Although virtual screening and molecular docking using crystal structures have successfully been used as fast and inexpensive tools to discover novel opioid drugs, molecular dynamics (MD) simulations contribute crucial insights into protein dynamics in drug discovery that cannot be captured using most computer‐aided drug design (CADD) methods (e.g. see Ganesan et al., 2017, Miao and McCammon, 2016, and Tautermann et al., 2015, for recent reviews highlighting the importance of MD in drug design). While efforts have been made to incorporate dynamics into traditional CADD techniques (e.g. docking with flexible protein sidechains; Meiler and Baker, 2006; Morris et al., 2009), MD simulations are necessary to capture ligand‐induced conformational changes and to obtain a more realistic picture of the function of highly dynamic proteins such as opioid receptors and all other GPCRs. In addition to helping to understand how an antagonist or agonist binds to the orthosteric site of opioid receptors (i.e. the binding site of endogenous ligands), and either inactivates or activates the receptor, MD simulations provide important insights into the development of allosteric (i.e. molecules that bind at a secondary binding site) and functionally selective (i.e. biased signalling towards a specific pathway) modulators. In fact, a thorough understanding of the pharmacology of opioid receptors, as well as other GPCRs, requires more structural information than is available via crystal structures, as GPCRs naturally exist as an ensemble of different conformations in cells, and this conformational variability can be captured at an atomic resolution using MD simulations. Here, we discuss four areas in which MD simulations have provided unique insights into our understanding of the function of opioid receptors: (i) binding of sodium to the allosteric site; (ii) dynamics of ligand–receptor and receptor‐receptor interactions at both the ligand‐ and G protein‐binding sites; (iii) binding of novel ligands to opioid receptors; and (iv) oligomerization of opioid receptors.

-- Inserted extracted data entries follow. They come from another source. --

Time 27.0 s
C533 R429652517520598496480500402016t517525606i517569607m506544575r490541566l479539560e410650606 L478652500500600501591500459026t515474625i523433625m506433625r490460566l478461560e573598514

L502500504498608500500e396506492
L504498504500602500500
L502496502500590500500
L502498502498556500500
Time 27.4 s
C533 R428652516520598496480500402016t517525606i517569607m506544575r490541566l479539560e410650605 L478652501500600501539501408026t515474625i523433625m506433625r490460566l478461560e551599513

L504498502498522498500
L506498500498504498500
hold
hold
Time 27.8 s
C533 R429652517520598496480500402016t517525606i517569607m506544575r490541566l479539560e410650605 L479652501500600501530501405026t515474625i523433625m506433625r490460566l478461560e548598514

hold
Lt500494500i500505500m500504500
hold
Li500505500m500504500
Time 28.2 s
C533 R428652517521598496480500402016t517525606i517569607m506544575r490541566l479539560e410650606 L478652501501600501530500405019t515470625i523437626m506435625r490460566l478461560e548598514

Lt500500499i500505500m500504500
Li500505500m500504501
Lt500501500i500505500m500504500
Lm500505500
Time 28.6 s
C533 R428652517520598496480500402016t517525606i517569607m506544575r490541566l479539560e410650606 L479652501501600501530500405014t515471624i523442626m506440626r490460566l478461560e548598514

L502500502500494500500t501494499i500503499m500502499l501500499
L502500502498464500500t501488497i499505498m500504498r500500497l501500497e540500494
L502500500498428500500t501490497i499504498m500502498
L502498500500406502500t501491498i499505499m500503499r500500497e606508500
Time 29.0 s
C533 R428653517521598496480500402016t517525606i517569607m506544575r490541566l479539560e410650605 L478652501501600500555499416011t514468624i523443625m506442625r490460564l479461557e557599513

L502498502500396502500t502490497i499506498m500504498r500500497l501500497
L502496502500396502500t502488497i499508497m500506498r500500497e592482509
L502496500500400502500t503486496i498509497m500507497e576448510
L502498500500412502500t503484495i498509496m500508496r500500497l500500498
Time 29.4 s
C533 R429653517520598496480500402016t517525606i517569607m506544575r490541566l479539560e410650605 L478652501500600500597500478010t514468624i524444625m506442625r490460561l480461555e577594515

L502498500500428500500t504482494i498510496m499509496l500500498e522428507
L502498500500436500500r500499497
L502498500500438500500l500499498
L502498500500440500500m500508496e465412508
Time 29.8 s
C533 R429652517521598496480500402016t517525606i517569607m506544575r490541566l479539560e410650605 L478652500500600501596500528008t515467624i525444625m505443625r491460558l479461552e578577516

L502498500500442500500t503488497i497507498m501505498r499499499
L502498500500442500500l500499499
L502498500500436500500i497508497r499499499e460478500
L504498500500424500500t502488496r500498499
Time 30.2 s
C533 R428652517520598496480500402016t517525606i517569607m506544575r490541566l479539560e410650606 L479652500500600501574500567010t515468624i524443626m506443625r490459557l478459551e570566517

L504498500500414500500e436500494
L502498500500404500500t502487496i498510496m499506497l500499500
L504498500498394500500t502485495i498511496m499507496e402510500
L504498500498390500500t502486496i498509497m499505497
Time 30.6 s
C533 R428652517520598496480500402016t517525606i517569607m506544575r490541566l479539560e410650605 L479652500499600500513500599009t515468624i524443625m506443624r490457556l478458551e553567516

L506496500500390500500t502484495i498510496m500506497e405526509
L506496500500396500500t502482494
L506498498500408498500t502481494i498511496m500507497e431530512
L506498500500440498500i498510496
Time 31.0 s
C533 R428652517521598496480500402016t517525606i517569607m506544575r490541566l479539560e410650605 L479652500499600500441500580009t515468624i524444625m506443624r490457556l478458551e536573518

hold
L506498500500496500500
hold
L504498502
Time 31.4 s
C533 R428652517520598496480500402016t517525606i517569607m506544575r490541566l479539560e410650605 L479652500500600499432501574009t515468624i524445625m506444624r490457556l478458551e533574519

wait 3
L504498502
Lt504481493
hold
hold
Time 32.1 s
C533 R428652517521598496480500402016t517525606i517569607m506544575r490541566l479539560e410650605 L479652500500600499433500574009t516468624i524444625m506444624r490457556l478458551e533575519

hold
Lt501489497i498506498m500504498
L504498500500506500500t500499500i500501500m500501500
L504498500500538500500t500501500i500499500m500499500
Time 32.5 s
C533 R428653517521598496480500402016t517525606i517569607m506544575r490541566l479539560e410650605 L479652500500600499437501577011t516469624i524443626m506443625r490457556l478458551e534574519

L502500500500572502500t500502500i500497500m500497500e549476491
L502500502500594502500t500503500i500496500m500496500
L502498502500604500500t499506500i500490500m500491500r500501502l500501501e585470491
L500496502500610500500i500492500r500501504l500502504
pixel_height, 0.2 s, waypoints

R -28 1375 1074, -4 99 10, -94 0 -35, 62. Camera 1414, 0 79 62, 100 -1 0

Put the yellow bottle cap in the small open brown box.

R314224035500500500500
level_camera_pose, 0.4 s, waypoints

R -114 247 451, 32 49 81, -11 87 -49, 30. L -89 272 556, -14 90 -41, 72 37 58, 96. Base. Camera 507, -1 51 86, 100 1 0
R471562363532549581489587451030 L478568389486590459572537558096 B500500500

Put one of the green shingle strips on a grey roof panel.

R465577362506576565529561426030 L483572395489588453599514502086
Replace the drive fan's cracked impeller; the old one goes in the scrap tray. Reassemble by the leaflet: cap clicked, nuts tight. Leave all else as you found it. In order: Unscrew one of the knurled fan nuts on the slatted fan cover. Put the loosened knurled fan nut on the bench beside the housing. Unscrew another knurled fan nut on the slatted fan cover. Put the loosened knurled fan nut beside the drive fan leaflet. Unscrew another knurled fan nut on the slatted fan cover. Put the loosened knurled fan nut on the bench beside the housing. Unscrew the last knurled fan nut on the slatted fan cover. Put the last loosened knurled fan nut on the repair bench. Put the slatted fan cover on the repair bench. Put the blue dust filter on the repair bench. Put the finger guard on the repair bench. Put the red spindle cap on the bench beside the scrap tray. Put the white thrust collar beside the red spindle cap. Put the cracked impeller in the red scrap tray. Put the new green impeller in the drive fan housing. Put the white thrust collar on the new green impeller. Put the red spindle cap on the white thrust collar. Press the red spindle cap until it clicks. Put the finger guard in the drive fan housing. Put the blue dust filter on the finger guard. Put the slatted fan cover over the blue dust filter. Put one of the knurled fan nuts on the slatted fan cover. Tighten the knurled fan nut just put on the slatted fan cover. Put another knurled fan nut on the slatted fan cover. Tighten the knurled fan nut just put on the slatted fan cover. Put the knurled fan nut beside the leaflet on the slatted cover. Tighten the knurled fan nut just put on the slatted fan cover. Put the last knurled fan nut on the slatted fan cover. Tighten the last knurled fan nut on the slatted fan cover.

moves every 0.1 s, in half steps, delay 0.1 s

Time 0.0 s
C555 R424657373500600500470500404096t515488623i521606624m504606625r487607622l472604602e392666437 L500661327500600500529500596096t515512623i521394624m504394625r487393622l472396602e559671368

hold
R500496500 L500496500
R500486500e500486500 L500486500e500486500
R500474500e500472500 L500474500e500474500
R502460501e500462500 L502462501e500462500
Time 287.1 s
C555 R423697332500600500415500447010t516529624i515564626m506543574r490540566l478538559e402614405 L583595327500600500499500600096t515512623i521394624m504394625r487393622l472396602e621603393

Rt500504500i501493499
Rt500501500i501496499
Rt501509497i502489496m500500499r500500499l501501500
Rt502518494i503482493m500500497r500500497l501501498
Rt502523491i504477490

Binding pathway of sodium to its allosteric site

Over 40 years ago, sodium at physiological concentrations was found to inhibit the binding of agonists, but not antagonists, to μ receptors (Pert et al., 1973; Pasternak and Snyder, 1975). Later experiments in brain homogenates found that sodium similarly inhibits agonist binding to δ receptors and to a lesser extent, κ receptors (Werling et al., 1986). This so‐called ‘sodium effect’ was later identified in a number of other GPCRs (Katritch et al., 2014). While early mutagenesis experiments identified D2.50 as a crucial residue for sodium‐mediated inhibition, the high‐resolution crystal structure of the antagonist‐bound A2A adenosine receptor (PDB:4EIY) provided the first evidence of sodium binding at the so‐called ‘allosteric sodium binding site’ lined by two highly conserved residues in rhodopsin‐like GPCRs: D2.50 and S3.39 (Liu et al., 2012). To facilitate a direct comparison between different GPCRs, the Ballesteros‐Weinstein numbering scheme, where the first number indicates the transmembrane (TM) helix and the second number indicates the relative position to the most conserved residue in that helix, is used throughout (Ballesteros and Weinstein, 1995). Two high‐resolution, antagonist‐bound δ receptor crystal structures, specifically, naltrindole‐bound (PDB:4N6H at 1.80 Å resolution) and DIPP‐NH2‐bound (PDB:4RWD at 2.70 Å resolution), also revealed a sodium ion bound to the same site where the ion is stabilized by a salt‐bridge to the D2.50 sidechain and polar interactions to the sidechains of N3.35 and S3.39, as well as two water molecules (Figure 1C). While the resolution of the available crystal structures of inactive μ and κ receptors was insufficient to resolve a sodium ion at the allosteric binding site, the few available crystal structures of activated GPCRs, including the μ receptor, show that the sodium binding site is collapsed relative to that of inactive structures (Katritch et al., 2014).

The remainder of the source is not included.